Some of the NYPD’s stops may lack reasonable suspicion and be problematic. But even the plaintiffs’ own expert found unconstitutional stops to be exceedingly rare, comprising only 6 percent of the 4.4 millions stops studied. Such data highlight the impropriety of adjudicating the constitutionality of stops en masse, as a class action.
If one insists, however, on a wholesale examination of the NYPD’s policy, it is still consistent with the Fourth Amendment. The Supreme Court’s “special needs” doctrine permits broad-brush, highly-intrusive searches, without individualized suspicion of wrongdoing, when grounded in public safety needs.
In Skinner v. Railway Labor Executives’ Association (1989), the court upheld random drug testing of railway employees employed in safety-sensitive positions, even though there was no evidence that the tested employees used drugs. The court found that the privacy intrusion involved — admittedly high — was outweighed by the public safety benefits.

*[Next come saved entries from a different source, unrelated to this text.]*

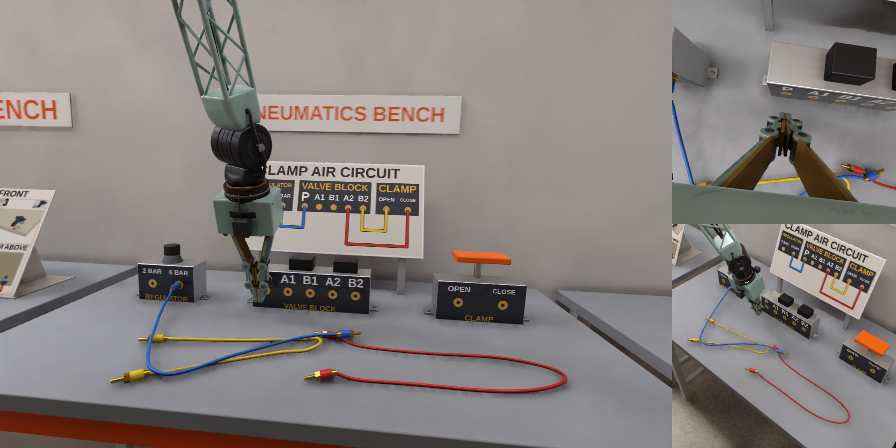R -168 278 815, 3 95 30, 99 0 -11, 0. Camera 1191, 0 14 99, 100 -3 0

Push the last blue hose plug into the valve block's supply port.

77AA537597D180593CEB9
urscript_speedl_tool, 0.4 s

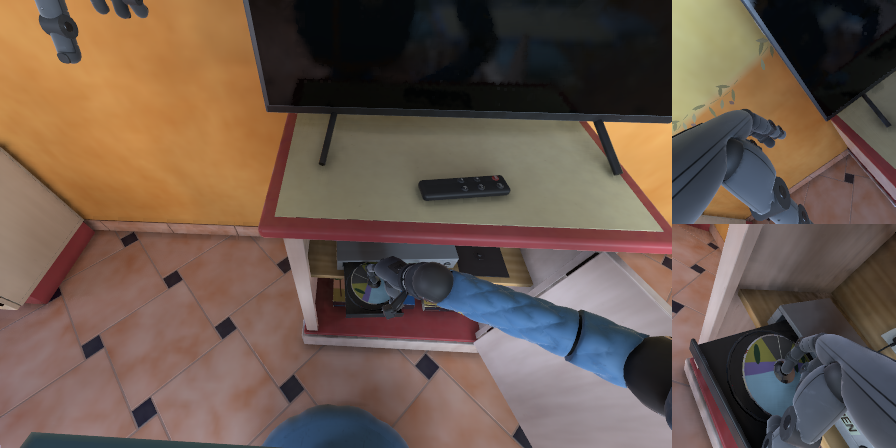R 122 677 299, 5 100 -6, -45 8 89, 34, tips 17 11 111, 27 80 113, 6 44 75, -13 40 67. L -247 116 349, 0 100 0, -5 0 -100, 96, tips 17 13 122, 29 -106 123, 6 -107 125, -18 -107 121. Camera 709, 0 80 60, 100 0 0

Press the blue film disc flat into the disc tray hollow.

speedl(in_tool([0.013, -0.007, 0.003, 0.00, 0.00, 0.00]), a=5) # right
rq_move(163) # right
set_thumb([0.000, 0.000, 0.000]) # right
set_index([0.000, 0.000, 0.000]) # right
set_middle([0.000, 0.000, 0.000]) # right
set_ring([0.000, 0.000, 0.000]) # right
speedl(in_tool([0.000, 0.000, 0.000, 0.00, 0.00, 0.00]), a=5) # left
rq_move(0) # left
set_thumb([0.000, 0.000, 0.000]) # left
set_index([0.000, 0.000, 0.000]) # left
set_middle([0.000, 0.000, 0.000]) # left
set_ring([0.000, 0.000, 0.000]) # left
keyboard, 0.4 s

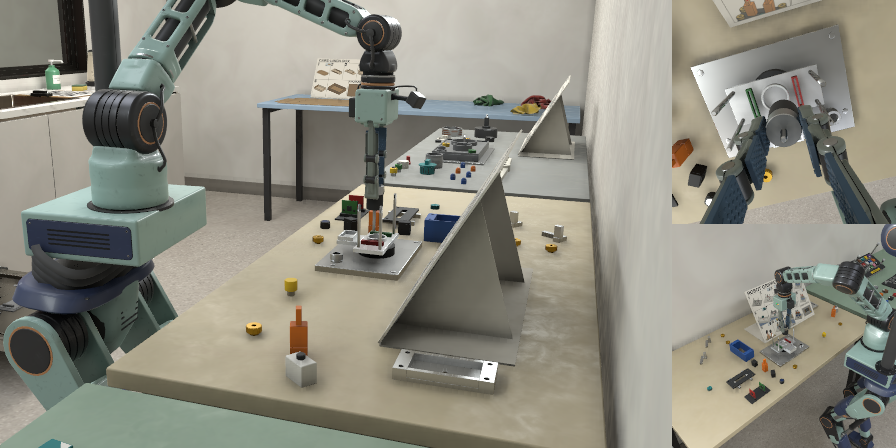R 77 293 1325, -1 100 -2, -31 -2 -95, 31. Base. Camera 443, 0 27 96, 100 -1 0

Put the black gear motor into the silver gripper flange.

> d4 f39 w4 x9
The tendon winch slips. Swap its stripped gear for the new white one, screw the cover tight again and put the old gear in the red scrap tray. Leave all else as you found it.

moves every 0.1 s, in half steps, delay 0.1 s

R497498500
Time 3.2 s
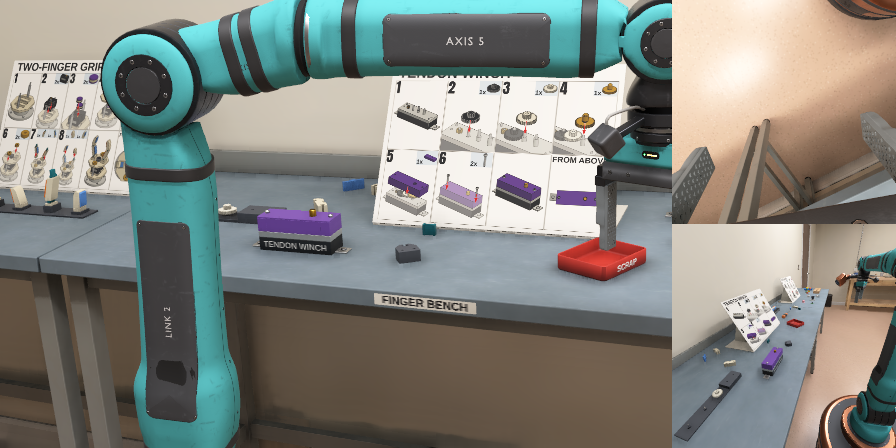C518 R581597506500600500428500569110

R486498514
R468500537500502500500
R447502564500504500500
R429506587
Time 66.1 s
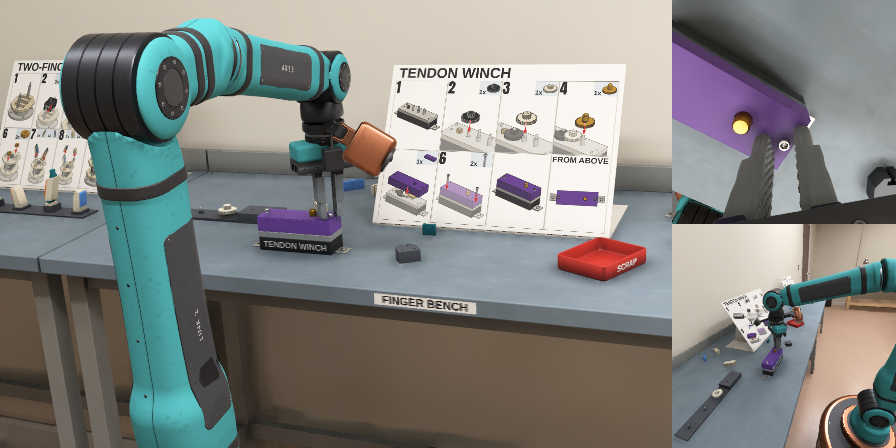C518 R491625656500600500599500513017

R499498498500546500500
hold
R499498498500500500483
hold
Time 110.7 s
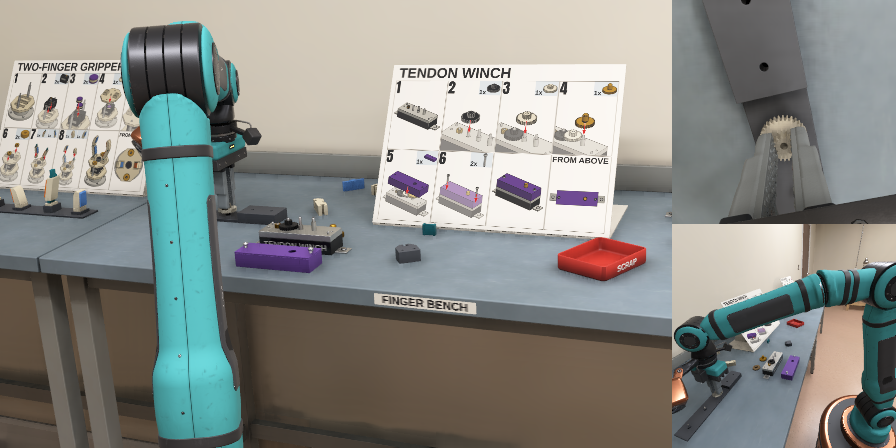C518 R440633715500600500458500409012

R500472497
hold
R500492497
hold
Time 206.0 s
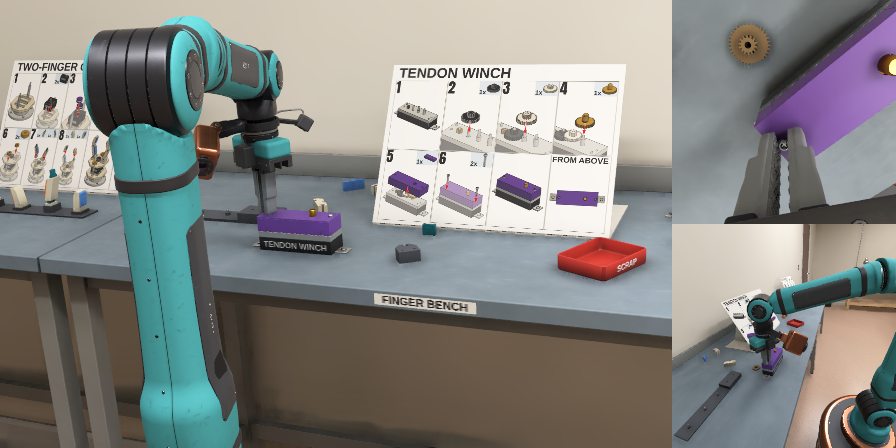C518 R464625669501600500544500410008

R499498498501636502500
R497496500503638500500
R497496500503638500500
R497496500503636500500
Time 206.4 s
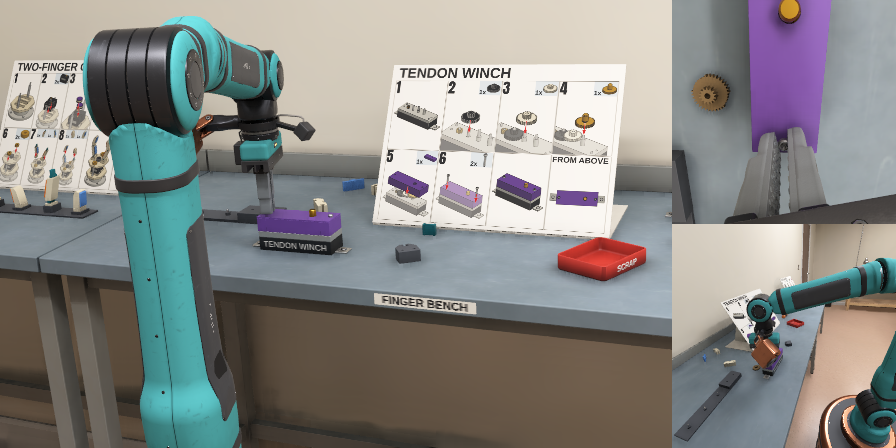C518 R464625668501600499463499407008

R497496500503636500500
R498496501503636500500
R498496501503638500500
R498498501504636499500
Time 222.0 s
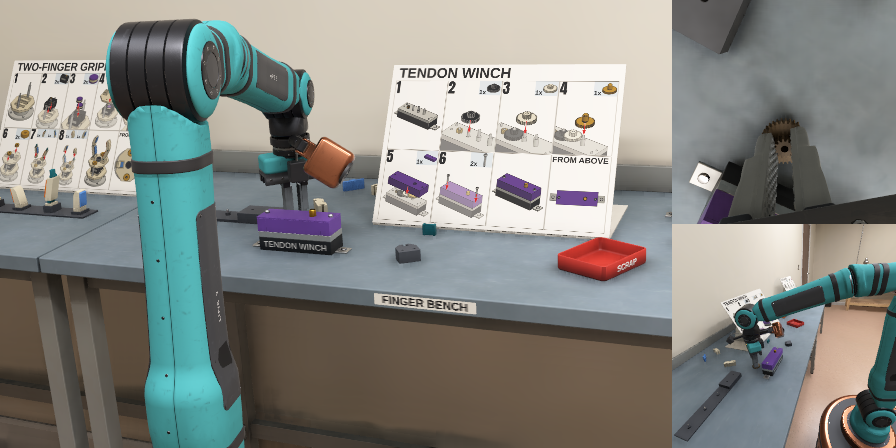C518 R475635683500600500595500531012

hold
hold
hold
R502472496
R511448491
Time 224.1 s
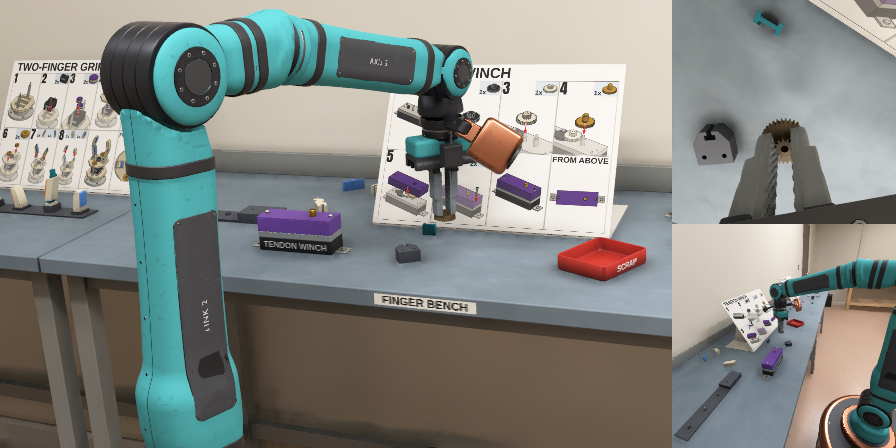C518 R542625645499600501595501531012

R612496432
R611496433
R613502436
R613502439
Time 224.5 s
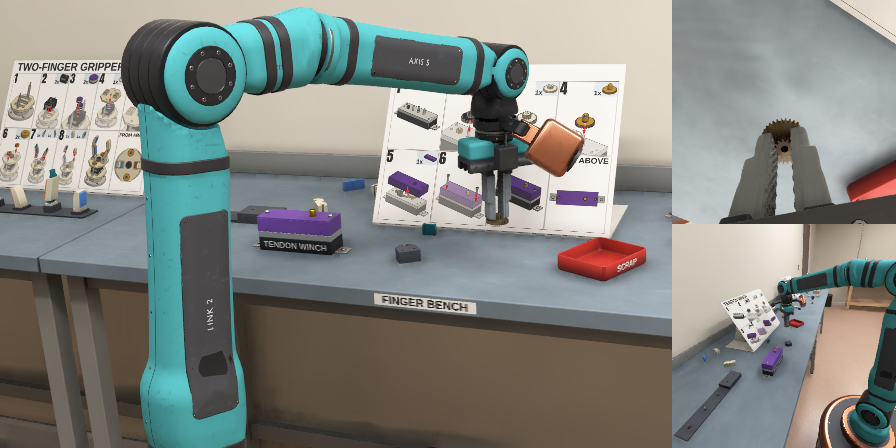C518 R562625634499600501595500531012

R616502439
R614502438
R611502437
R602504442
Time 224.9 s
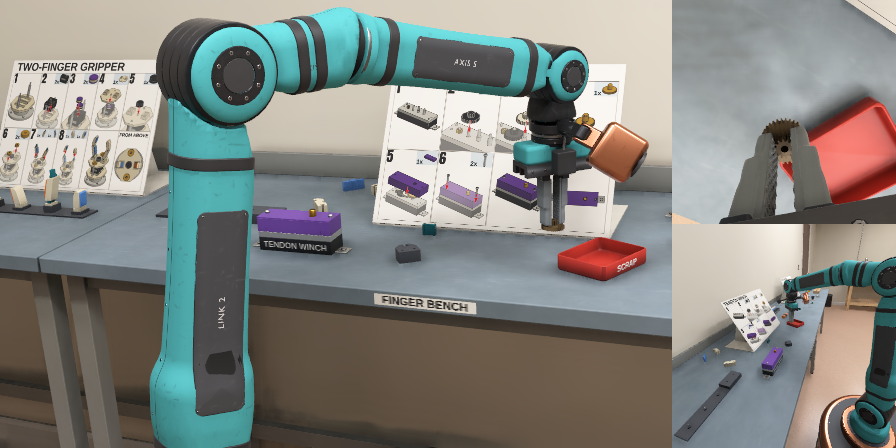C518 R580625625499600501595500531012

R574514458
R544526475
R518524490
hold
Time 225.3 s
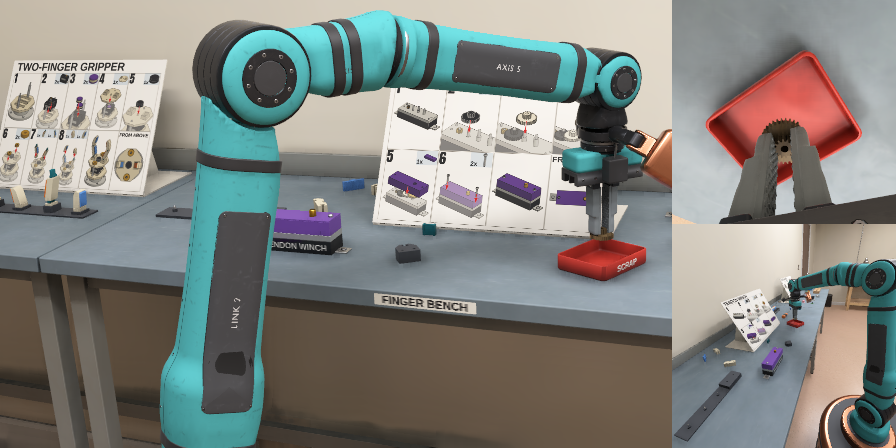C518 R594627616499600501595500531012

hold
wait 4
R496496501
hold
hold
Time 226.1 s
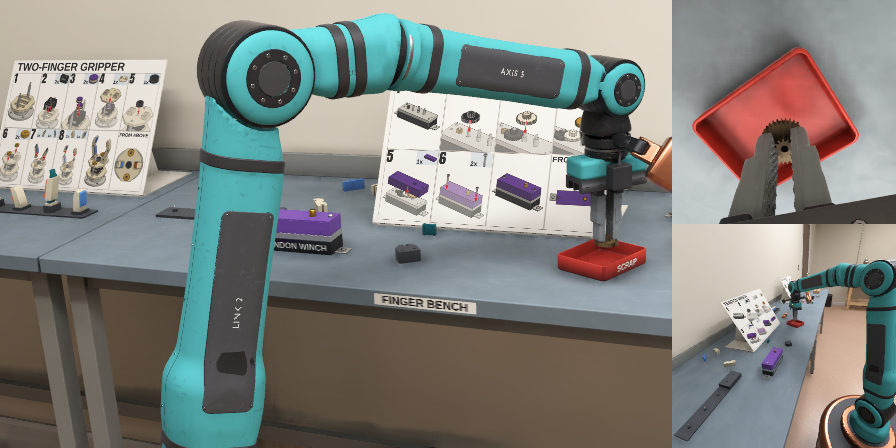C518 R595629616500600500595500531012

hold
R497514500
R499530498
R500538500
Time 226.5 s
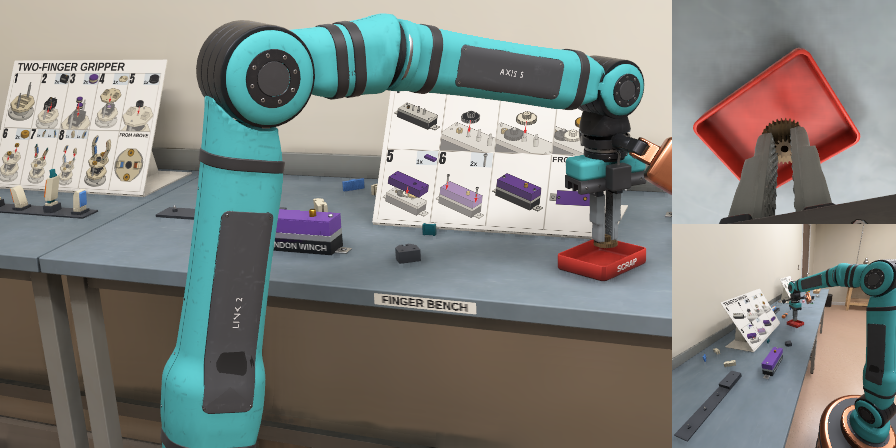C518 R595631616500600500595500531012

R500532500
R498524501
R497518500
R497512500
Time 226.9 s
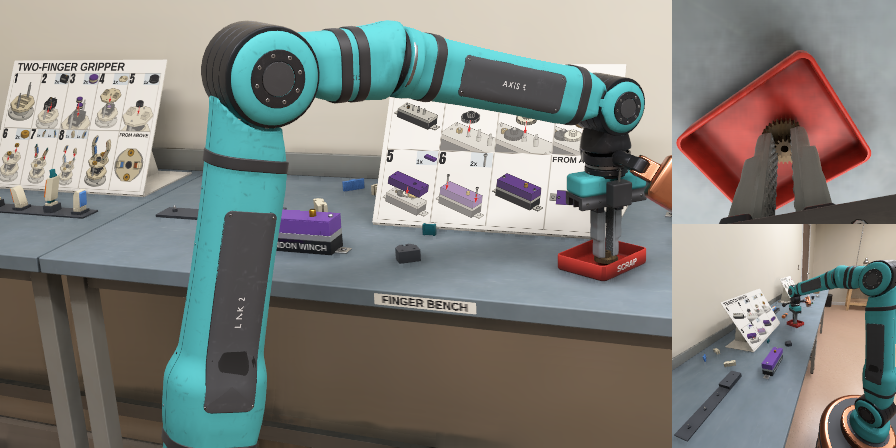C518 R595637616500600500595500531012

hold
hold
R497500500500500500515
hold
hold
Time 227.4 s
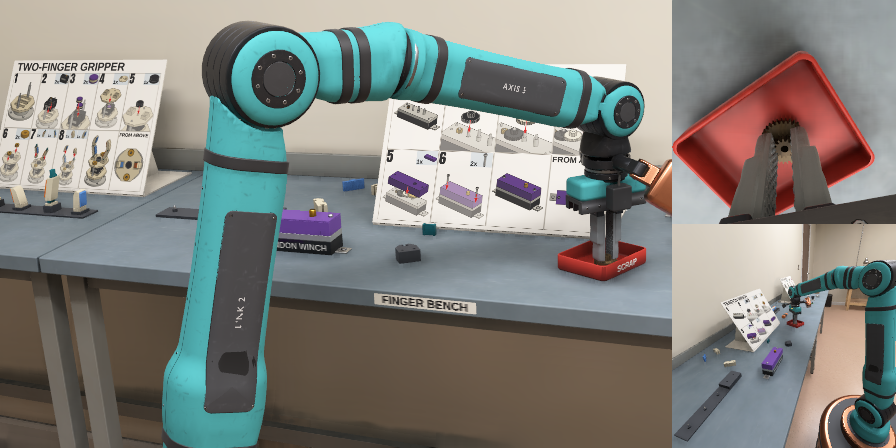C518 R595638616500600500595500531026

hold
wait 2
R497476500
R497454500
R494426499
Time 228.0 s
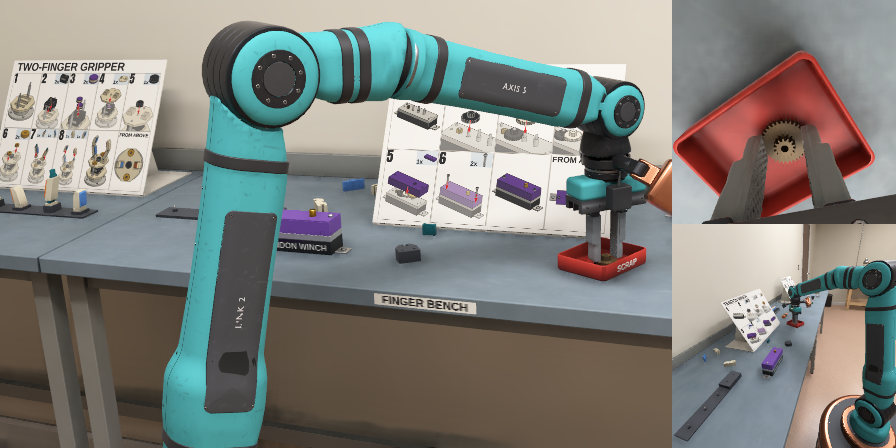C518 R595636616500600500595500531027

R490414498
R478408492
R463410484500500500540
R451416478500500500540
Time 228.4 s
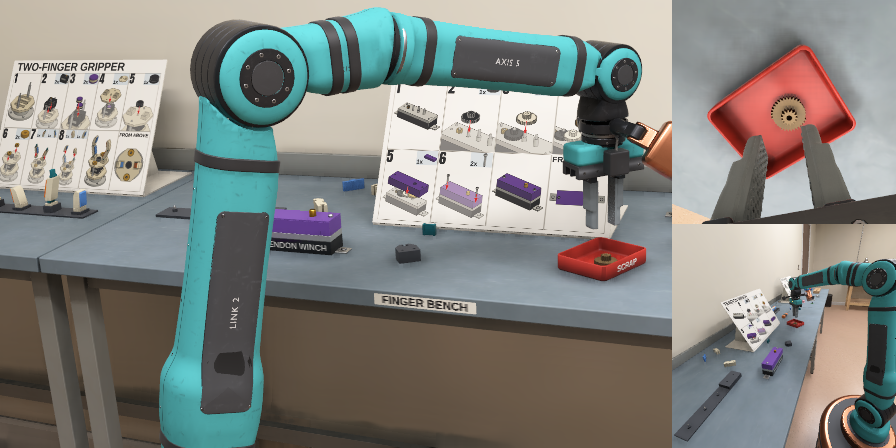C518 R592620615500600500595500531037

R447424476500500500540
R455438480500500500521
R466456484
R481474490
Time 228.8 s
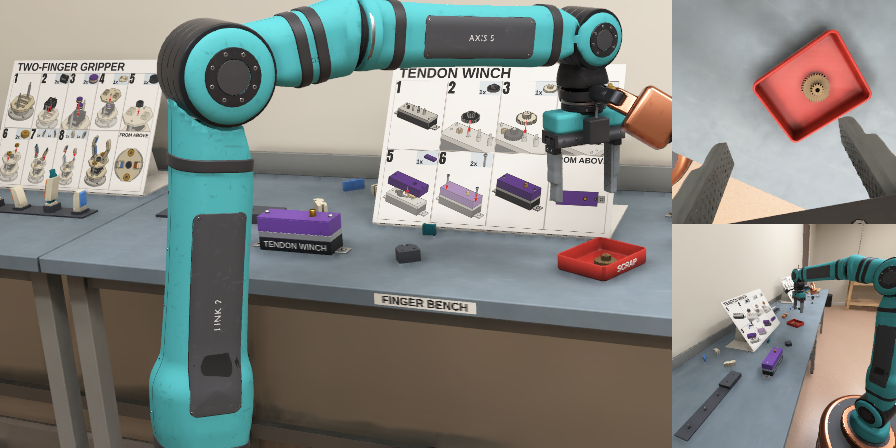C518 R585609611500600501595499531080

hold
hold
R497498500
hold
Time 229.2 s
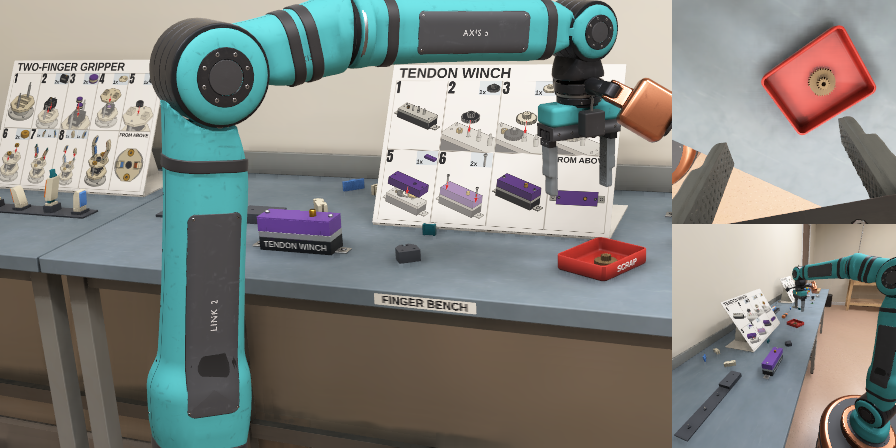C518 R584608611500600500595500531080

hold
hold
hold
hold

The special-needs doctrine has been used to uphold sobriety checkpoints, border checks and other situations in which searches — lacking in individualized suspicion — are conducted to protect the public.
While the doctrine hasn’t been applied to routine police stops, this is because such stops have been litigated using the Terry framework, which focuses on the reasonableness of individual encounters. But when the constitutionality of a stop-and-frisk is challenged wholesale rather than retail — as in the NYPD case — the special-needs doctrine should apply.
Had Scheindlin considered the special-needs doctrine, she’d have had to conclude that New York’s stop-and-frisk policy is constitutional. A frisk is surely less intrusive than the random drug tests upheld in Skinner. Equally important, the public safety benefits are palpable.
New York City, for example, has seen dramatic decreases in violent crimes — particularly in poor, predominantly minority precincts — since implementing stop-and-frisk.Stop-and-frisk also deters crimes by interrupting overt criminal behavior and reducing the incentive to carry weapons. Scheindlin’s over-reading of the Constitution thus is not merely wrong; it is dangerous.
More is at stake here than the use of flawed constitutional arguments that warp well-established constitutional law. Scheindlin’s decision, while likely to be eventually reversed on appeal, further encourages the use of courts as venues for resolving complex policy, rather than legal, disputes.
The losers are the citizens of places like New York, including millions of minority voters, who have been disfranchised of their ability to enact reasonable stop-and-frisk policies through the democratic process.
David B. Rivkin Jr. is an appellate lawyer with Baker Hostetler LLP. Elizabeth Price Foley is a professor of constitutional law at Florida International University.